Monday, 6 May 2019

gcc cross-compiler for 16-bit x86 processors

This may be of interest to embedded developers for the ancient 16-bit Intel x86 processors.

A port of a gcc cross-compiler for the ia16 architecture has existed for some years but there is now a developer (TK Chia) maintaining this port and trying to add support for more features, like far pointers. The source is in github but there is also an Ubuntu PPA for bionic and xenial for both i386 and amd64 architecture hosts.

I don't have Ubuntu but I do have a VM instance of AntiX 17 (32-bit) so being a lazy person I decided to see if I could just install the deb packages directly on Debian. I found that the bionic packages were too new for AntiX but the xenial packages worked. I found that these were the minimum packages I needed to not have any unsatisfied dependencies:

binutils-ia16-elf
gcc-ia16-elf
libi86-ia16-elf
libnewlib-ia16-elf


I compiled the standard hello.c program.

$ cat hello.c
#include <stdio.h>
#include <stdlib.h>

int main(int argc, char **argv)
{
       printf("Hello world\n");
       exit(0);
}

$ ia16-elf-gcc -S hello.c

and got:

$ cat hello.s
        .arch i8086,jumps
       .code16
       .att_syntax prefix
#NO_APP
       .section        .rodata
.LC0:
       .string "Hello world"
       .text
       .global main
       .type   main, @function
main:
       pushw   %bp
       movw    %sp,    %bp
       movw    $.LC0,  %ax
       pushw   %ax
       pushw   %ss
       popw    %ds
       call    puts
       addw    $2,     %sp
       movw    $0,     %ax
       pushw   %ax
       pushw   %ss
       popw    %ds
       call    exit
       .size   main, .-main
       .ident  "GCC: (GNU) 6.3.0"


Compiling to a binary with:

$ ia86-elf-gcc -o hello hello.c

worked, but the binary isn't executable on Linux. It is:

$ file hello
hello: COM executable for DOS

I didn't explore any further as I don't have a current need for this compiler so I don't know what the library routine did for putchar.

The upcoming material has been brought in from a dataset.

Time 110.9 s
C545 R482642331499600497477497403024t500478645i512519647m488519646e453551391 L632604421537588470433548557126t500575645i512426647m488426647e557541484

You'd have to tweak the linker and libraries to generate code for an embedded target. But this looks promising.

3 comments:

  1. You are trying to execute this newly generated 16 bit executable on 32 or 64 bit OS? It should work on 16 bit OS such as ELKS Linux.

    ReplyDelete
  2. I know about ELKS, I followed it decades ago. But I'm more interested in building embedded binaries than running it on an OS.

    ReplyDelete
  3. I want to be able to turn on an IBM 5150 with no disk drives, load a binary from a tape, and have it run (with no DOS, just LOAD using the ROM BASIC and go, just like the PET, TRS80, Apple2). Is there a Windows build of this ia16 compiler?